Although the lactic acid titres reported here do not compare with established platform producers, such as B. coagulans and Lactobacillus sp., (Aulitto et al. 2019; Prasad et al. 2020) this study serves to demonstrate that, when cellulosic SSF is being considered, other thermophilic Bacillus spp. and Parageobacillus spp. should come into consideration. While titres of 202 g/L of lactic acid have been achieved from 20% (w/v) corn starch in an SSF using B. coagulans WCP10-4 (Wu et al. 2014), similar titres have yet to be achieved from cellulosic substrates. Patel et al. (2006) reported production of between 10.8 and 12.6 g/L of lactic acid from three strains of B. coagulans using 2% (w/v) crystalline cellulose in an SSF with 5 FPU/g cellulose at 50 °C and pH 5.0. While the lactic acid tolerance of B. smithii SA8Eth appears to be low, there is clearly strain to strain variability and tolerance could be improved through adaptive evolution. This would then allow the use of higher solid loadings, which for the cellulosic fraction of MSW is only limited by rheology.

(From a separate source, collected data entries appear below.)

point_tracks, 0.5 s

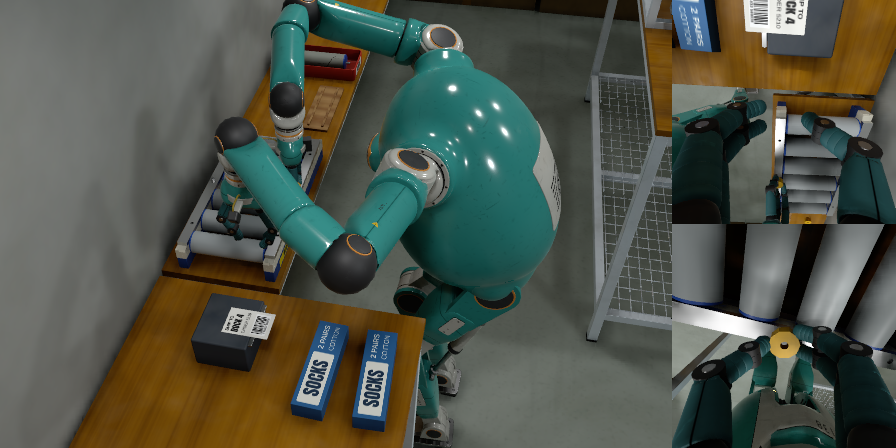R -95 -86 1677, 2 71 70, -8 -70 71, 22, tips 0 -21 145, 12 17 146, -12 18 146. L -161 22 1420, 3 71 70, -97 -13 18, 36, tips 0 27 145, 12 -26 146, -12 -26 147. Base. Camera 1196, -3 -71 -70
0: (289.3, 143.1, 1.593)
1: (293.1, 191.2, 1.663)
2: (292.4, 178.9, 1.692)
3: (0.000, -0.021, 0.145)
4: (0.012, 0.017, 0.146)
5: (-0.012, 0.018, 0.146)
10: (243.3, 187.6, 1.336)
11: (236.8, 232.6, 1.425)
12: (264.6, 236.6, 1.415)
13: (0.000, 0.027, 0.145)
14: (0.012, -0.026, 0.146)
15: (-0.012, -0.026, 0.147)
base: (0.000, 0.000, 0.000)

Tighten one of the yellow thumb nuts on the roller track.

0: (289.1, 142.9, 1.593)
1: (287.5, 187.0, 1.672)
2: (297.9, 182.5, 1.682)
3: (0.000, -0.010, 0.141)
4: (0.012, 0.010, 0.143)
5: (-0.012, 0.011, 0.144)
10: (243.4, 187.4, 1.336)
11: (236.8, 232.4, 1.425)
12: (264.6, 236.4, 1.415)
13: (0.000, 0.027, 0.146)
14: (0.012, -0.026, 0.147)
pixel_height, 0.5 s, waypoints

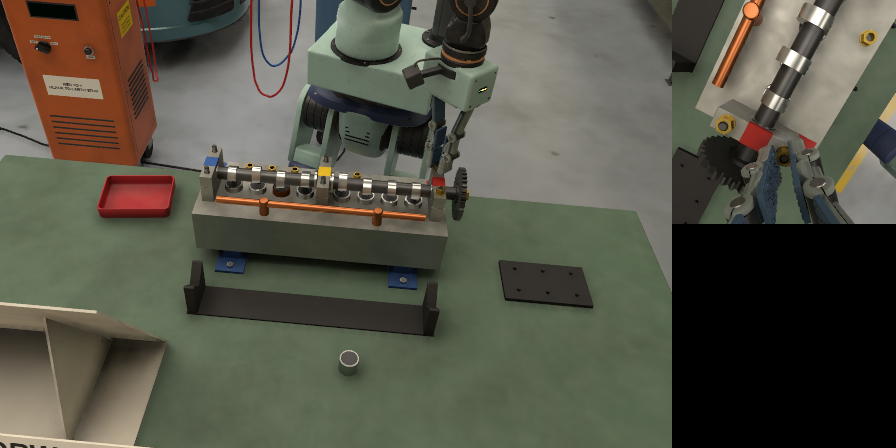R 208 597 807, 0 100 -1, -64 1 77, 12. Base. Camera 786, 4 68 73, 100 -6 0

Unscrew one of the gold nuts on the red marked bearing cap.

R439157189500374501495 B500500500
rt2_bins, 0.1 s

Recent studies have reported the isolation of cellulolytic strains of B. coagulans (Aulitto et al. 2017) which suggest that it may even be possible to move towards consolidated bioprocessing as an alternative to SSF. However, realistically it will always be necessary to supplement with a cellulase at the start of the process, so the ability of a given host utilize the hydrolysis products under compatible environmental conditions is the most critical factor. In addition to growing well under the temperature and pH conditions that are optimal for cellulase activity, B. smithii has been previously reported as being able to utilize a wide range of C5 and C6 sugars, which is an valuable characteristic considering the complex composition of lignocellulose (Bosma et al. 2016). However, while the B. smithii genome contains a protein annotated as a putative 6-phospho-β-glucosidase (Genbank accession No. AKP48386.1), suggesting that it has the ability to import (presumably via a PTS transporter) and internally hydrolyse cellobiose, there is no genomic evidence for the ability to utilise other short chain oligosaccharides. Conversely, this is a feature that has been observed by some Parageobacillus spp. (Hussein et al. 2015), a capacity which could prove to be valuable for lignocellulosic SSF as it means that the substrate need not be hydrolysed to monomeric units before utilisation. Regardless, the preliminary work done here suggests that B. smithii is worthy of further investigation as a candidate host for lactic acid production from lignocellulosic SSF processes.

Conclusion

Simultaneous saccharification and fermentation for the production of commercially valuable compounds, such as lactic acid, is hindered by the fact that the operational temperature and pH of the celluloytic enzymes used for hydrolysis is incompatible with the growth and fermentation optima of most commonly used industrial microorganisms. This study expands the portfolio of thermophilic bacilli that can grow under pH and temperature conditions that are much more compatible with lignocellulosic SSF, many of which have not previously been investigated for this purpose. Further, to the best of our knowledge this is the first example in which either B. smithii or MSW pulp has been used for lactic acid production from SSF, which resulted in 5.1 g/L lactic acid after 53 h from 2% (w/v) pulp. This preliminary work represents the first step towards the development of a novel microbial host for lignocellulosic SSF.